It’s that time of year when shopping is at its peak. Business is booming for retailers and restaurants in the holiday season. While the pandemic has affected many businesses, it has not reduced the festivities. Retailers and restaurants have come up with ways to do business in the COVID-19 economy.
E-commerce stocks rally
At the start of November, I suggested keeping a watch on some e-commerce stocks, including Lightspeed POS and Kinaxis (TSX:KXS).
This is the time when companies like Lightspeed and Shopify (TSX:SHOP)(NYSE:SHOP) enjoy seasonal sales. And this year, Cyber Monday, Black Friday, and holiday season shopping are majorly happening online amid the second wave of the pandemic.
As expected, stocks of Lightspeed and Shopify surged 20% and 77% in November and are still rising. This rally could continue to January 2021, when the two companies release their quarterly earnings.

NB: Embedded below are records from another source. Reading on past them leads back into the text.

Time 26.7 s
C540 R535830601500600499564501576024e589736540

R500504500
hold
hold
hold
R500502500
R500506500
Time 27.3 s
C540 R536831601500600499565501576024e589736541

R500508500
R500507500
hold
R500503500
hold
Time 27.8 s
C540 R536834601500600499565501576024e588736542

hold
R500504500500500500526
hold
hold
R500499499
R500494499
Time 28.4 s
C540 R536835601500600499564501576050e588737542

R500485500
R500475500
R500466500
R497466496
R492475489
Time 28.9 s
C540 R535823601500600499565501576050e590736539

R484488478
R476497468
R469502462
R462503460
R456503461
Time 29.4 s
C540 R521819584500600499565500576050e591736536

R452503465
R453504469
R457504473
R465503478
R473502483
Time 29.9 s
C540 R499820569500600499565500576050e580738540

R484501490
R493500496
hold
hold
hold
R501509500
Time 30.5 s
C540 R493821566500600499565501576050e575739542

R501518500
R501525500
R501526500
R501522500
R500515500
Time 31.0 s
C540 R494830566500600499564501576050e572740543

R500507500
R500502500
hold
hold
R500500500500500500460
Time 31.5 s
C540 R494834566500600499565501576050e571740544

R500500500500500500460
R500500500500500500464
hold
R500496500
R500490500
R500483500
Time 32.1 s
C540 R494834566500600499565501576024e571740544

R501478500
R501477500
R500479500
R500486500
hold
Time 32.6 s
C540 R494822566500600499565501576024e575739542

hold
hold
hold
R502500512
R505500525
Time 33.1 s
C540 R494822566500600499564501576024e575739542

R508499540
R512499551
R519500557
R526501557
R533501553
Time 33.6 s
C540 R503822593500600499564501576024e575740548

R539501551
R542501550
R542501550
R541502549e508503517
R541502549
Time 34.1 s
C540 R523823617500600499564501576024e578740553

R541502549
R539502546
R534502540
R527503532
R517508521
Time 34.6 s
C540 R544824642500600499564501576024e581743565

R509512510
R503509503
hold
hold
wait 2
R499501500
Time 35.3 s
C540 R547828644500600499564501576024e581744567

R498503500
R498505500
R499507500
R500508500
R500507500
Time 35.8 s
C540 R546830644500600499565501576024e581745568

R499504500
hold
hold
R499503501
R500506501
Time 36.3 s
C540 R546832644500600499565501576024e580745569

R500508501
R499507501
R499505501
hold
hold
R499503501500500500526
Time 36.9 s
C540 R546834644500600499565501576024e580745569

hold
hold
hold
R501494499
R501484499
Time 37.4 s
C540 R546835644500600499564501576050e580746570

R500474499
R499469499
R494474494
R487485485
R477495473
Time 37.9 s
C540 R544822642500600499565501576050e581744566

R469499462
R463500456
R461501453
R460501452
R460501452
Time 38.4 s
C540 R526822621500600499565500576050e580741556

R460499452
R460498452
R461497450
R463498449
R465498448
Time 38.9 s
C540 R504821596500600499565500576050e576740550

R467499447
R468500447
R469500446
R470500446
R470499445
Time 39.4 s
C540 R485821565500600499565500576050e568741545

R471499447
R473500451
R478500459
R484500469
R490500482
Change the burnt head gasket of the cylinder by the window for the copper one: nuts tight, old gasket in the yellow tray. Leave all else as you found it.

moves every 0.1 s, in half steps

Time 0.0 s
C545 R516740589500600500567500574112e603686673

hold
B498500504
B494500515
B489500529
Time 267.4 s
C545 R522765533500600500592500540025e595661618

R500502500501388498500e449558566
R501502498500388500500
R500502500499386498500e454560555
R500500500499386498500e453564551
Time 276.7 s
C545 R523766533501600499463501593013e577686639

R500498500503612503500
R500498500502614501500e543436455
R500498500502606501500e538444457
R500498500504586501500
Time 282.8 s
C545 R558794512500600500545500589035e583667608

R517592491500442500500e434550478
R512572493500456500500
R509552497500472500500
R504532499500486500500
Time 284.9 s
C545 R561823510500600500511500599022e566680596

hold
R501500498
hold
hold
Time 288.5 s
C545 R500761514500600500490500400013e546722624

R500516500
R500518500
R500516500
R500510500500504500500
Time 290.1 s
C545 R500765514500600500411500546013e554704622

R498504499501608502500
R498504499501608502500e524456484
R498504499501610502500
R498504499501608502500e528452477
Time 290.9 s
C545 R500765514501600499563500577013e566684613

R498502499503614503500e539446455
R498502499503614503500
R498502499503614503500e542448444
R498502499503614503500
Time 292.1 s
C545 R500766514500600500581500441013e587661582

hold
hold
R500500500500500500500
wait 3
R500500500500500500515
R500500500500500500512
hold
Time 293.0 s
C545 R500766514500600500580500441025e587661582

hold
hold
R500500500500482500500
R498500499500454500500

They could report around 95% year-over-year increase in revenue in the current quarter. Buying into the two stocks at this point might not be a wise decision. But if you own these stocks, keep a watch on them.
Shopify stock
Shopify stock is in a megaphone trend where its movement is range-bound in the $1,200-$1,450 range. It entered this trend as it rallied significantly during the pandemic, making it overpriced for its current growth.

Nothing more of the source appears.